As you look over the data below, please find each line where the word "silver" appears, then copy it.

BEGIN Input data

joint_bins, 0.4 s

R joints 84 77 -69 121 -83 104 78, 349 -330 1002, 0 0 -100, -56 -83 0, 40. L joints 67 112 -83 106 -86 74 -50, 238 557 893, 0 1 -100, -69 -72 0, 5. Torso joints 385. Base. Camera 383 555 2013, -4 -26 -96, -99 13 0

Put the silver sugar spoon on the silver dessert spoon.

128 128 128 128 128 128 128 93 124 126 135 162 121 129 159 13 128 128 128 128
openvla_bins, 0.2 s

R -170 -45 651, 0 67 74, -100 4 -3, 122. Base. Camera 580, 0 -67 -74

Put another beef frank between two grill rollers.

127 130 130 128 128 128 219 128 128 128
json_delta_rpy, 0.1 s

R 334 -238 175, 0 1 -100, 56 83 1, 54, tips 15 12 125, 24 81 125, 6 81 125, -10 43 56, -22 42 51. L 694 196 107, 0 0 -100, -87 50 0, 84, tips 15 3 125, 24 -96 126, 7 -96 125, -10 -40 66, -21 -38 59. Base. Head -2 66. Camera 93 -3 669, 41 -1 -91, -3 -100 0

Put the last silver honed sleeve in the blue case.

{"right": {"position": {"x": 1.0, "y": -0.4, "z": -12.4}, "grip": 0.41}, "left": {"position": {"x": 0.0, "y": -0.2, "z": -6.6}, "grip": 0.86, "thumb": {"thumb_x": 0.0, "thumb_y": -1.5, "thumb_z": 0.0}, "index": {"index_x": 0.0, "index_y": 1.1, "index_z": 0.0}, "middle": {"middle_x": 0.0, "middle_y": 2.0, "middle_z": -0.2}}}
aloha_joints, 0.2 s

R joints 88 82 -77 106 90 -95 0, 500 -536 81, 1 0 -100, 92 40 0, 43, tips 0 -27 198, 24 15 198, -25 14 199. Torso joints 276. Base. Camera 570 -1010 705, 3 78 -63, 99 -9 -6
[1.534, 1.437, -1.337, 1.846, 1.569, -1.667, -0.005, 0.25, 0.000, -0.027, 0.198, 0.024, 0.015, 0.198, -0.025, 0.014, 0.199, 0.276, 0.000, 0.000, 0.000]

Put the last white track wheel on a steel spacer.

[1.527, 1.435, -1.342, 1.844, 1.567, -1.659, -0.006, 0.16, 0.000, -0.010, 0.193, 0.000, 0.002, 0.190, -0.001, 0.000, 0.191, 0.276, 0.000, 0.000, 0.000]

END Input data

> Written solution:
Put the silver sugar spoon on the silver dessert spoon.
Put the last silver honed sleeve in the blue case.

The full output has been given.